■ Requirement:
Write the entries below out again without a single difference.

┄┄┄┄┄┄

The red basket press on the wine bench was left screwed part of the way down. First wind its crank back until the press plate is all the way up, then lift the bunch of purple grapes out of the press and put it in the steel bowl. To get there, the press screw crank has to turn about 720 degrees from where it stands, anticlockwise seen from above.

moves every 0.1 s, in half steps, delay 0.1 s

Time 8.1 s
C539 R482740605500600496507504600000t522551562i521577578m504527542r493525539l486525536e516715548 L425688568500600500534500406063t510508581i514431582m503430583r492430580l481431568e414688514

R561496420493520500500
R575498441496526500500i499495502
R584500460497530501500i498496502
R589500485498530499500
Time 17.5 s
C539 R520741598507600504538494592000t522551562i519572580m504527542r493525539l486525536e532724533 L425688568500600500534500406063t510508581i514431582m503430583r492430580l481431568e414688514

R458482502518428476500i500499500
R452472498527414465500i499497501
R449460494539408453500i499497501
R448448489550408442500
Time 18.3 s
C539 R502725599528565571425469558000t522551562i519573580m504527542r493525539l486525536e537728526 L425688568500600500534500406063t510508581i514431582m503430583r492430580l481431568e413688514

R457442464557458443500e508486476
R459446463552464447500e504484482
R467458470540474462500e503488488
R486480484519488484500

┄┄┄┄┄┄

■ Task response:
The red basket press on the wine bench was left screwed part of the way down. First wind its crank back until the press plate is all the way up, then lift the bunch of purple grapes out of the press and put it in the steel bowl. To get there, the press screw crank has to turn about 720 degrees from where it stands, anticlockwise seen from above.

moves every 0.1 s, in half steps, delay 0.1 s

Time 8.1 s
C539 R482740605500600496507504600000t522551562i521577578m504527542r493525539l486525536e516715548 L425688568500600500534500406063t510508581i514431582m503430583r492430580l481431568e414688514

R561496420493520500500
R575498441496526500500i499495502
R584500460497530501500i498496502
R589500485498530499500
Time 17.5 s
C539 R520741598507600504538494592000t522551562i519572580m504527542r493525539l486525536e532724533 L425688568500600500534500406063t510508581i514431582m503430583r492430580l481431568e414688514

R458482502518428476500i500499500
R452472498527414465500i499497501
R449460494539408453500i499497501
R448448489550408442500
Time 18.3 s
C539 R502725599528565571425469558000t522551562i519573580m504527542r493525539l486525536e537728526 L425688568500600500534500406063t510508581i514431582m503430583r492430580l481431568e413688514

R457442464557458443500e508486476
R459446463552464447500e504484482
R467458470540474462500e503488488
R486480484519488484500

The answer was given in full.